Since the E.coli DH5α carrying BBa_K3034007 expressed GFP, this indirectly indicated that INPNC was successfully expressed. However, the content of GFP in the E.coli DH5α precipitate (cell membrane) carrying BBa_K3034007 was not significantly higher than the E.coli DH5α carrying BBa_J364000. We hypothesized that INPNC was expressed but the efficiency was not so high.

Microscopic observation

Next, we used fluorescence microscopy to see if the INPNC worked. E.coli DH5α carrying BBa_J364000 (GFP) was rod-shaped and the fluorescence was equably distributed in E.coli (Fig. 2a). The fluorescence of E.coli DH5α carrying BBa_K3034007 (INPNC+GFP) was observed to be dotted and dispersed on the surface of E.coli (Fig. 2b,2c). The results proved that GFP has apparently been anchored to the surface of the E.coli and INPNC was working.

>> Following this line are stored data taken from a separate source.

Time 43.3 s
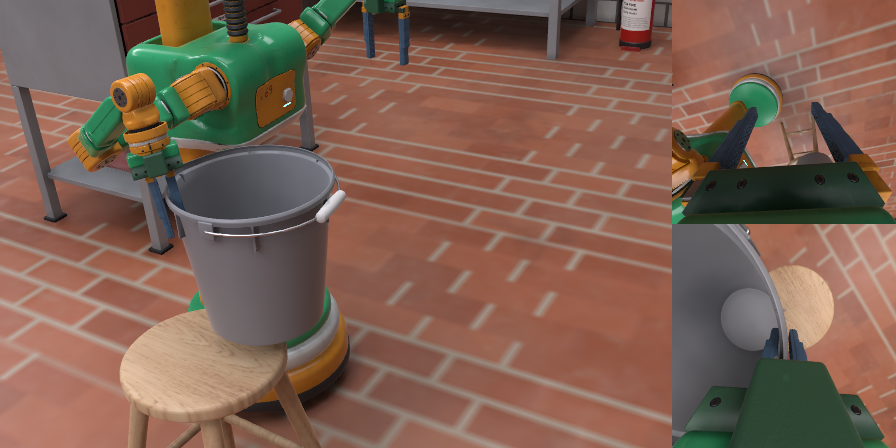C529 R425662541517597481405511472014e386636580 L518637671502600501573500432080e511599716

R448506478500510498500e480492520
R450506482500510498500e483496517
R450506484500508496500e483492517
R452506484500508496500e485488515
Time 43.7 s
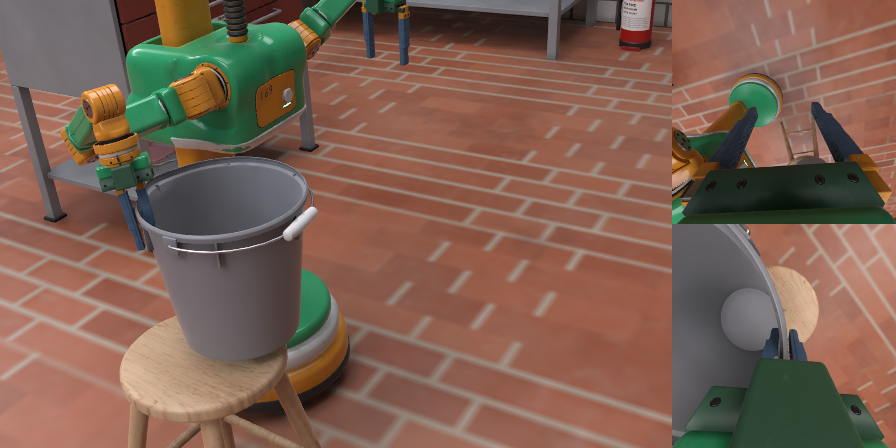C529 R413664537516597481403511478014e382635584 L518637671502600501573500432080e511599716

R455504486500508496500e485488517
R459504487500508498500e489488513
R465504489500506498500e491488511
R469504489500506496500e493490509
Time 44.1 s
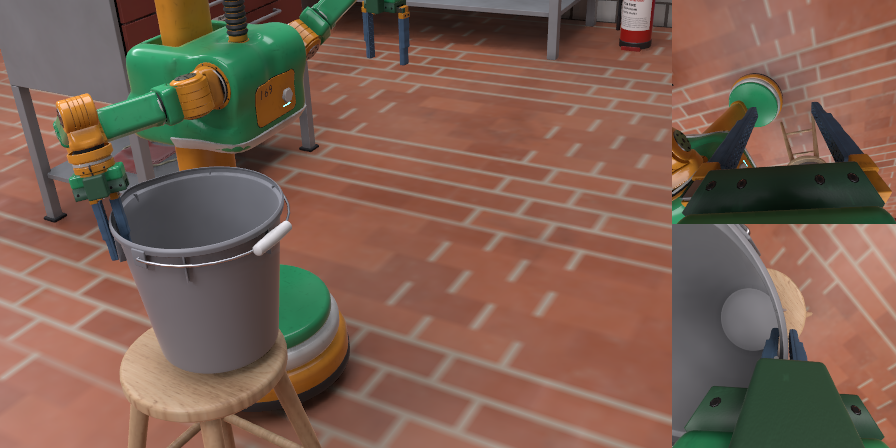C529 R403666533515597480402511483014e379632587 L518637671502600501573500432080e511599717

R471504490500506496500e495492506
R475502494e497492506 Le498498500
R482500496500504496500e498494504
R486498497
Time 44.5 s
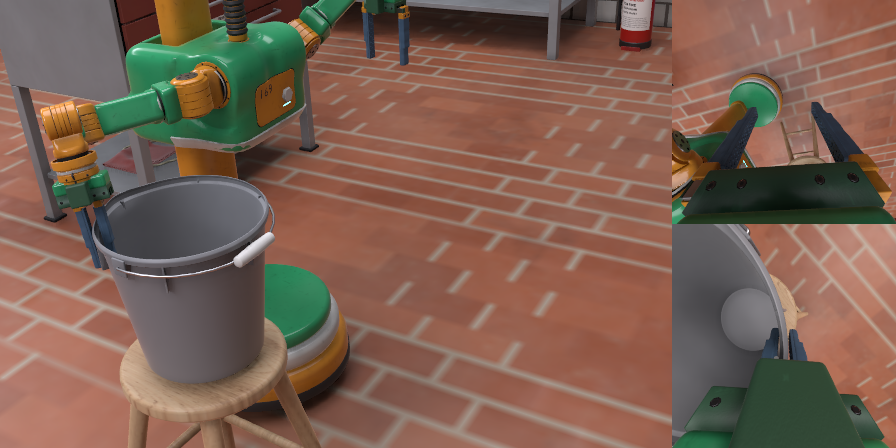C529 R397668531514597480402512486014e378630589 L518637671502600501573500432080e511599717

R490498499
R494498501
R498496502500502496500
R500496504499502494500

In addition, we also noticed that E.coli DH5α carrying BBa_K3034007 (INPNC+GFP) had fluorescence aggregation on one side of the E.coli surface (Fig. 2c). The result is consistant with fact that we found in the literature[2] that the INPNC forms aggregates in the cell membrane.

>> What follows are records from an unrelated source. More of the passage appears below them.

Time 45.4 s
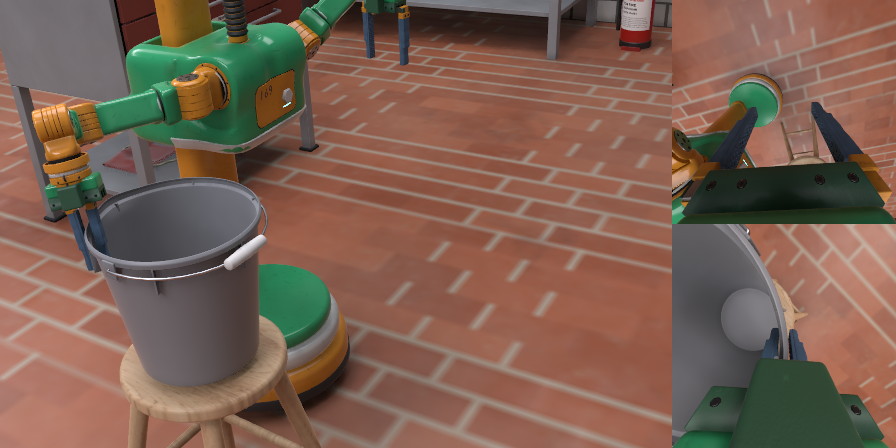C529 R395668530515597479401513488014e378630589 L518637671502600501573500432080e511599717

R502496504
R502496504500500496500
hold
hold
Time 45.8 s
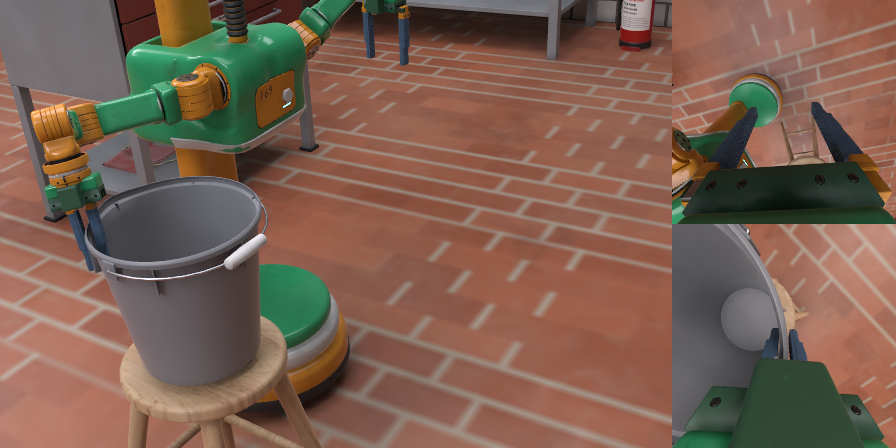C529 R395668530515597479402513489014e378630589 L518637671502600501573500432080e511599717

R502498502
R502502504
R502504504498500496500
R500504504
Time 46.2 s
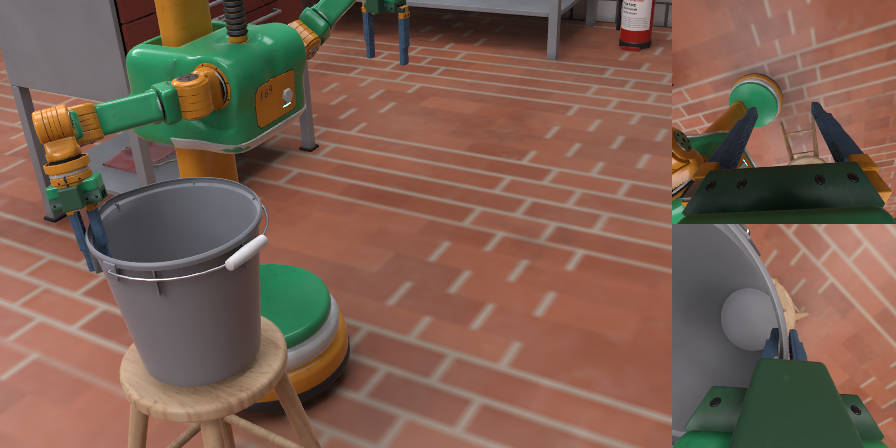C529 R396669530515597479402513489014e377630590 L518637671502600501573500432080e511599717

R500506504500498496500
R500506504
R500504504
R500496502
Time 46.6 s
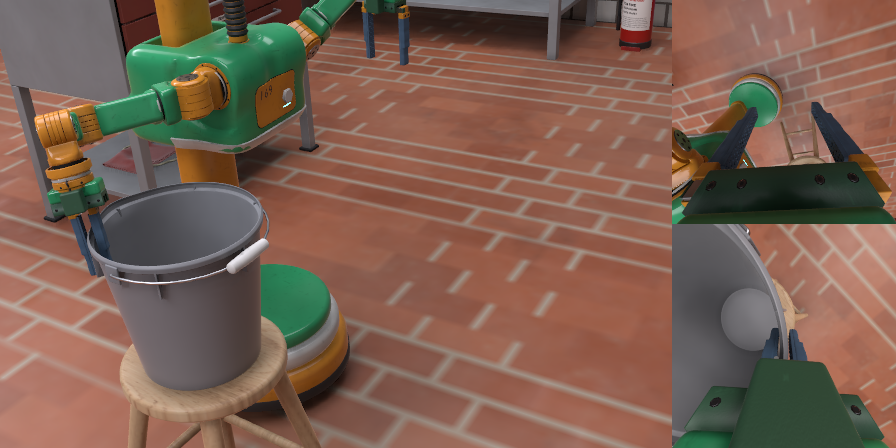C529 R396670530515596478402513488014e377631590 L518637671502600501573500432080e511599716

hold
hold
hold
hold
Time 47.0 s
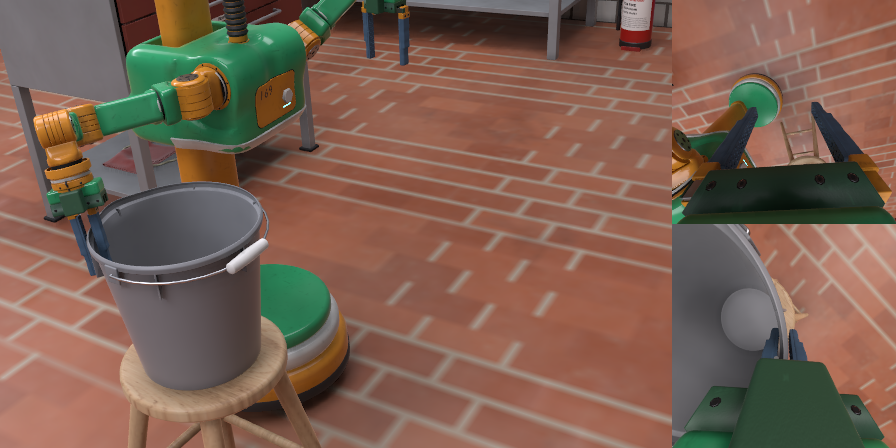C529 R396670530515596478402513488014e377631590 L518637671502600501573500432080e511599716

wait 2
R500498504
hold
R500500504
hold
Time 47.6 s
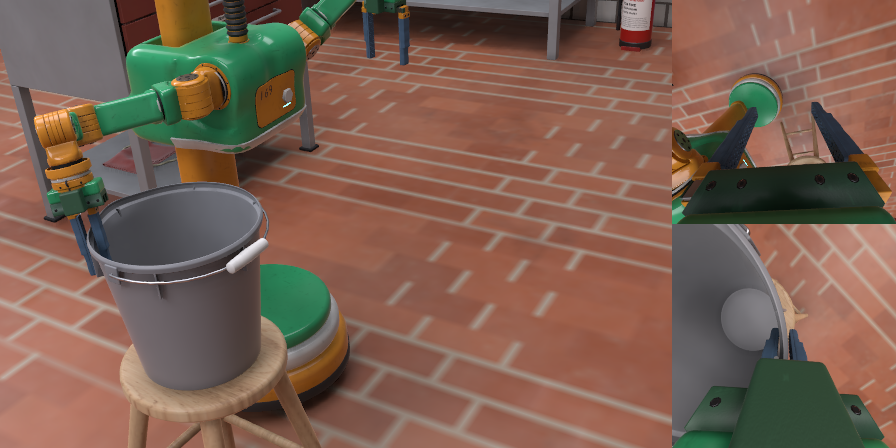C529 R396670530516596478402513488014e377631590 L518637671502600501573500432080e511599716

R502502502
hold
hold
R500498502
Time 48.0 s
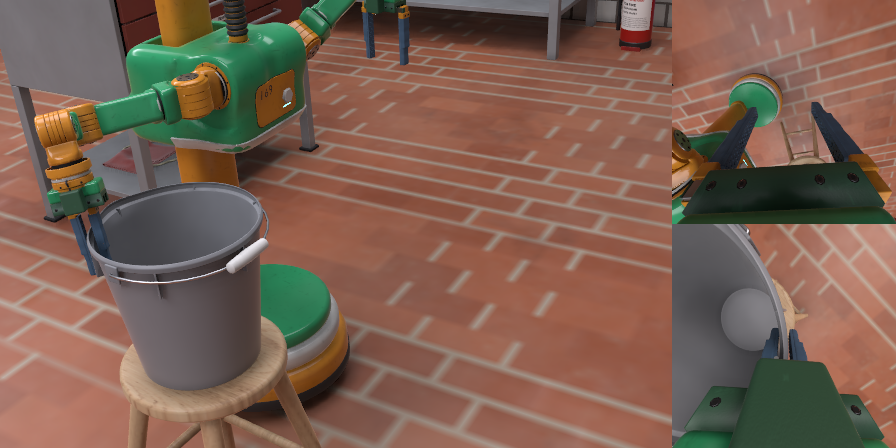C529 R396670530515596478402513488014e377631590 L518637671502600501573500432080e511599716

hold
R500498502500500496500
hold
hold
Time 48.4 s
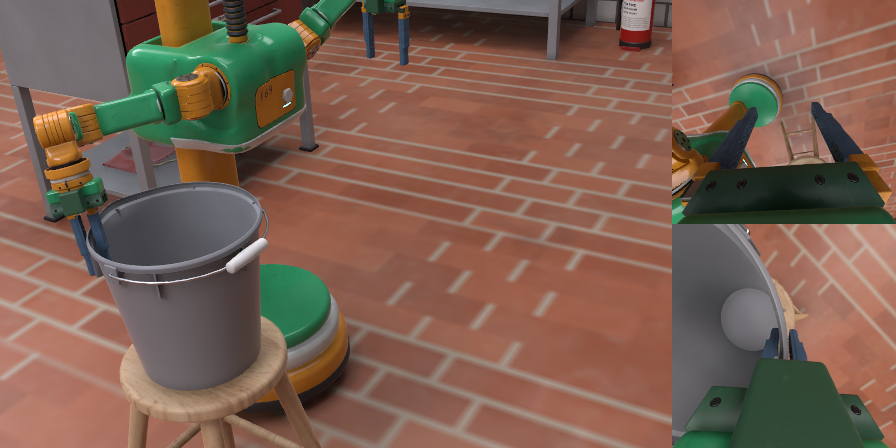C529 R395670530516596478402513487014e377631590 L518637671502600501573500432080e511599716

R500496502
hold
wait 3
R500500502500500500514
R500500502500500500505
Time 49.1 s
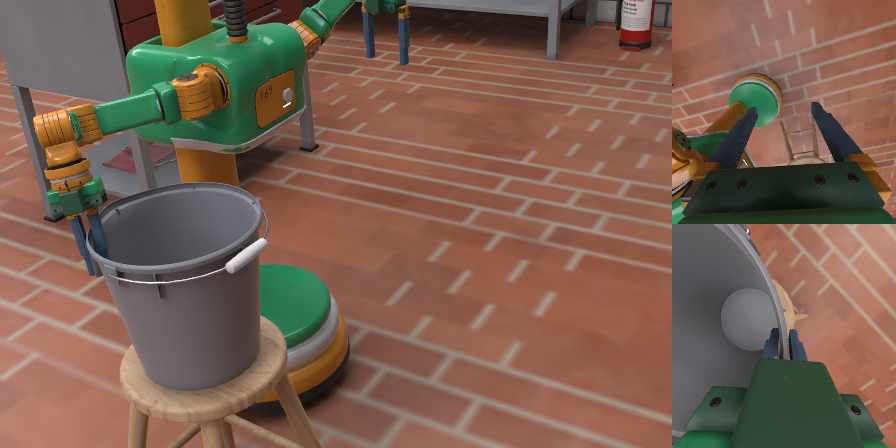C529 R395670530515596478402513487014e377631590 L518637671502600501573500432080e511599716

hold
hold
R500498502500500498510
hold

Fig.2. The fluorescence microscopy of E.coli DH5α carrying BBa_J364000(a) and E.coli DH5α carrying BBa_K3034007 (b、c).


Conclusion

By fusing GFP with INPNC, we can implement the following improvements:

  1. We upgraded this part into a surface display and report system, which can anchor GFP to the surface of E.coli and realize the function enhancement of the original part.
  2. While GFP is used to report the expression of other enzymes, the system can also anchor other enzymes together with GFP to the bacterial surface to realize the surface display of certain enzymes and enhance the enzyme activity.

References

[1] Li mingya, & Lin chenshui. (2016). Ice crystal nuclear protein and its application in bacterial surface display technology. Amino acids and biological resources, 38(2), 7-11.

[2] Qiu, Y., Hudait, A., & Molinero, V. (2019). How Size and Aggregation of Ice-Binding Proteins Control Their Ice Nucleation Efficiency. Journal of the American Chemical Society, 141(18), 7439-7452.